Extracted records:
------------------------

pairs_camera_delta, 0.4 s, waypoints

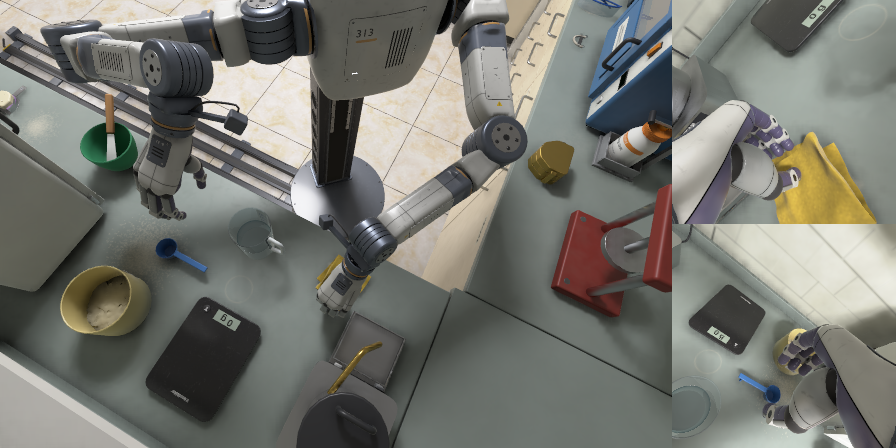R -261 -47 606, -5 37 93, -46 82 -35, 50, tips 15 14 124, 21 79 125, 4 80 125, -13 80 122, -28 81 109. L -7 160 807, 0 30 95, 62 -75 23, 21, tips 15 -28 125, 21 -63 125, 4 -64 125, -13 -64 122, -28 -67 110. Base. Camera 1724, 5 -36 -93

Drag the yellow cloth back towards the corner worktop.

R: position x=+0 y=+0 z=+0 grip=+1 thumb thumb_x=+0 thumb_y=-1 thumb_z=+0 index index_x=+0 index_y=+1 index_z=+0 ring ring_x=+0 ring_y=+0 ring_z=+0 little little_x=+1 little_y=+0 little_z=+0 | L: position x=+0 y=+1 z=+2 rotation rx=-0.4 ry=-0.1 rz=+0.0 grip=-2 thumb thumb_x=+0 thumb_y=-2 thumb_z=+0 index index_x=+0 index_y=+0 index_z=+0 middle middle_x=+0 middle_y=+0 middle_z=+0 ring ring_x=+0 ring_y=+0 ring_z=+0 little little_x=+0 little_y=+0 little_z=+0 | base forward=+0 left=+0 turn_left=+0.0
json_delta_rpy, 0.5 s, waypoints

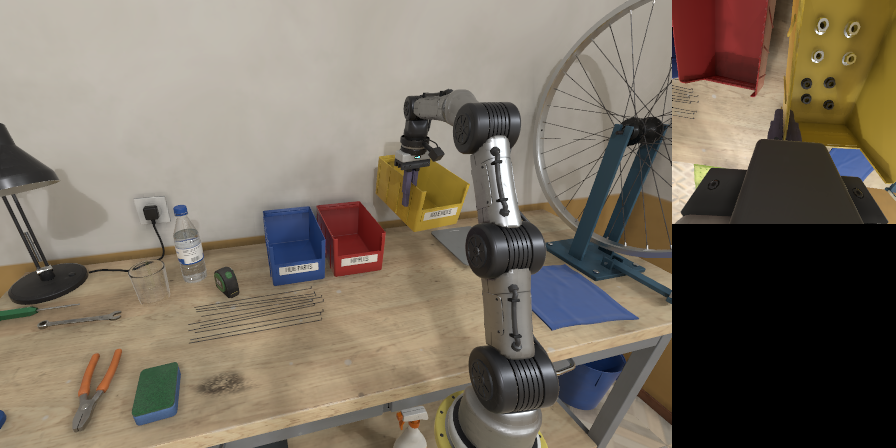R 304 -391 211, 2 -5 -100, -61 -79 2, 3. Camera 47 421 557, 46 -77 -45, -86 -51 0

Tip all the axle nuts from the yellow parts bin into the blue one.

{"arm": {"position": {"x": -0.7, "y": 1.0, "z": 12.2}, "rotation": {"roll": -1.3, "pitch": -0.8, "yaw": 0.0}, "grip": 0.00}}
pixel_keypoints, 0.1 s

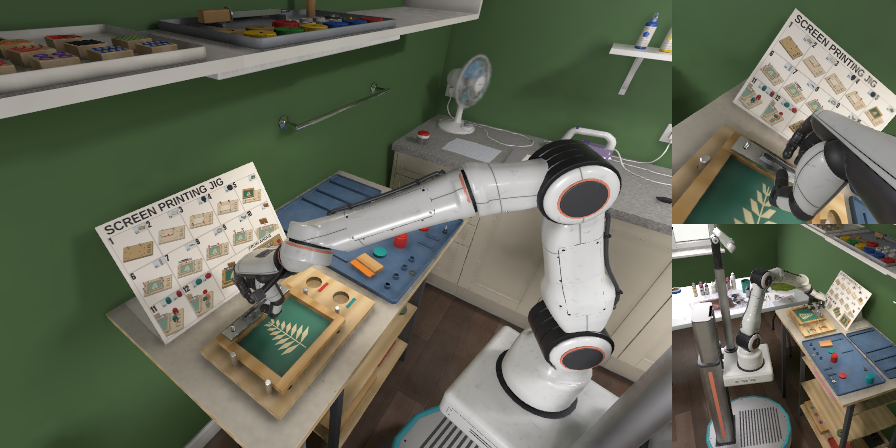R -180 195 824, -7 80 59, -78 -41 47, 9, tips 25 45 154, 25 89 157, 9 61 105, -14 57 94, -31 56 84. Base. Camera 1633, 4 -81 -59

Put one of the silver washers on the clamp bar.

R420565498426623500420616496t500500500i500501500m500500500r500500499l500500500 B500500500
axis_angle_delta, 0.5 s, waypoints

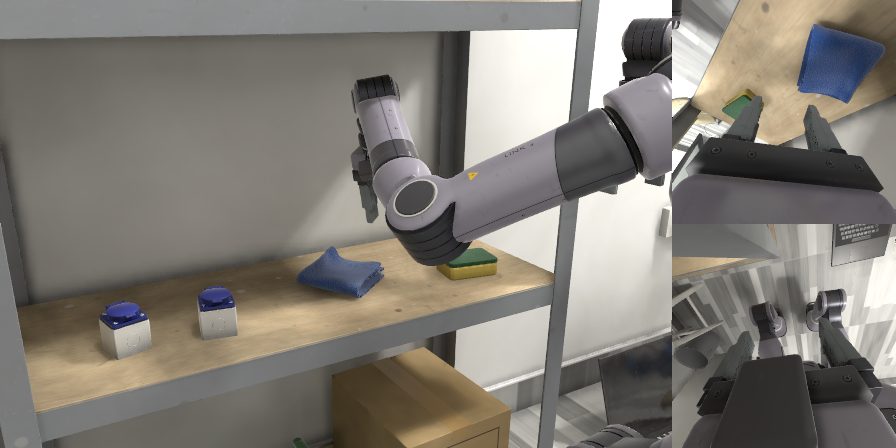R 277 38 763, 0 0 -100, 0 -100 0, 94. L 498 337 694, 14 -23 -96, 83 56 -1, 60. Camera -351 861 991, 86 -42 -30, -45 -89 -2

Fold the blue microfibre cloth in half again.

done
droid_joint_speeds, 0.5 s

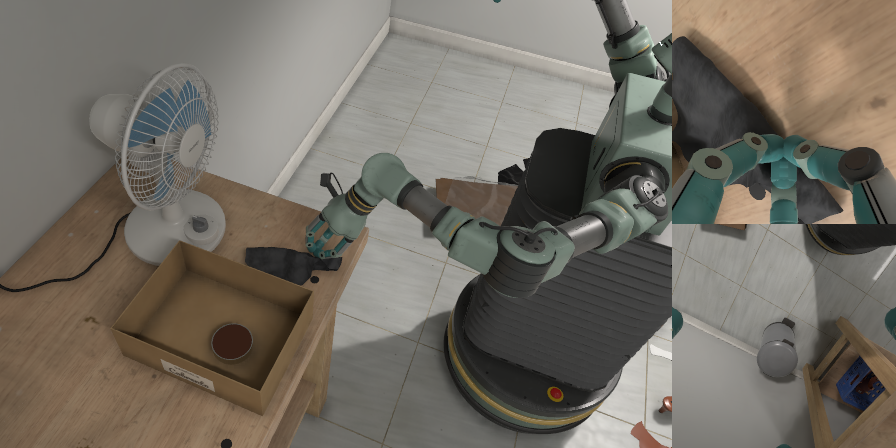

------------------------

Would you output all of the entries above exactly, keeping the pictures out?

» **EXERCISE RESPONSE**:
pairs_camera_delta, 0.4 s, waypoints

R -261 -47 606, -5 37 93, -46 82 -35, 50, tips 15 14 124, 21 79 125, 4 80 125, -13 80 122, -28 81 109. L -7 160 807, 0 30 95, 62 -75 23, 21, tips 15 -28 125, 21 -63 125, 4 -64 125, -13 -64 122, -28 -67 110. Base. Camera 1724, 5 -36 -93

Drag the yellow cloth back towards the corner worktop.

R: position x=+0 y=+0 z=+0 grip=+1 thumb thumb_x=+0 thumb_y=-1 thumb_z=+0 index index_x=+0 index_y=+1 index_z=+0 ring ring_x=+0 ring_y=+0 ring_z=+0 little little_x=+1 little_y=+0 little_z=+0 | L: position x=+0 y=+1 z=+2 rotation rx=-0.4 ry=-0.1 rz=+0.0 grip=-2 thumb thumb_x=+0 thumb_y=-2 thumb_z=+0 index index_x=+0 index_y=+0 index_z=+0 middle middle_x=+0 middle_y=+0 middle_z=+0 ring ring_x=+0 ring_y=+0 ring_z=+0 little little_x=+0 little_y=+0 little_z=+0 | base forward=+0 left=+0 turn_left=+0.0
json_delta_rpy, 0.5 s, waypoints

R 304 -391 211, 2 -5 -100, -61 -79 2, 3. Camera 47 421 557, 46 -77 -45, -86 -51 0

Tip all the axle nuts from the yellow parts bin into the blue one.

{"arm": {"position": {"x": -0.7, "y": 1.0, "z": 12.2}, "rotation": {"roll": -1.3, "pitch": -0.8, "yaw": 0.0}, "grip": 0.00}}
pixel_keypoints, 0.1 s

R -180 195 824, -7 80 59, -78 -41 47, 9, tips 25 45 154, 25 89 157, 9 61 105, -14 57 94, -31 56 84. Base. Camera 1633, 4 -81 -59

Put one of the silver washers on the clamp bar.

R420565498426623500420616496t500500500i500501500m500500500r500500499l500500500 B500500500
axis_angle_delta, 0.5 s, waypoints

R 277 38 763, 0 0 -100, 0 -100 0, 94. L 498 337 694, 14 -23 -96, 83 56 -1, 60. Camera -351 861 991, 86 -42 -30, -45 -89 -2

Fold the blue microfibre cloth in half again.

done
droid_joint_speeds, 0.5 s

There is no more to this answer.